Paulo Roberto B. Evora; Solange Bassetto; Alfredo J. Rodrigues
A 57 year-old man, obese, with history of hypertension, dyslipidemia, smoking and two previous ischemic strokes, was admitted with a six month history of chest pain associated with dyspnea on moderate and large efforts. He was hemodynamically stable and making use of captopril, aspirin, hydrochlorothiazide and metroprolol. There was no mention of chest murmur in the hospital admission record. A routine Doppler echocardiogram showed normal results and no mention of coronary fistula. Coronary angiography revealed lesions in the left main coronary artery (60-70%); left anterior descendent artery (LAD) (80%), and proximal lesions in the right coronary artery (RCA) (50%). In addition it casually revealed the presence of a terminal coronary-cavitary fistula arising from the RCA and shunting blood to the right ventricle. The surgical findings revealed diffuse calcifications of proximal coronary arteries. Interestingly, the RCA had normal appearance near the fistula. Surgery consisted of dissection and exposure of the fistula before cardiopulmonary bypass (CPB) (Figure B), followed by ligation on CPB (Figures C and D), and CABG (LITA anastomosis in situ for LAD and left coronary circumflex artery radial artery graft).

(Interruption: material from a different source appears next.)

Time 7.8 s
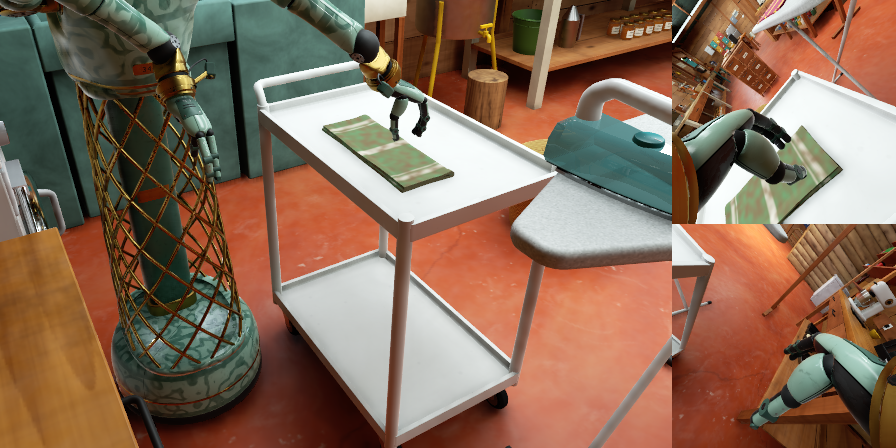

It is difficult to discuss coronary fistula hemodynamic and clinical repercussions due to the patient comorbidities, particularly the severity of coronary artery disease. From the surgical findings, it is highly probable that the fistula is a congenital type B malformation in the Sakakibara classification .
1. Sakakibara S, Yokoyama M, Takao A, Nogi M, Gomi H. Coronary arteriovenous fistula. Nine operated cases. Am Heart J. 1966;72(3):307-14.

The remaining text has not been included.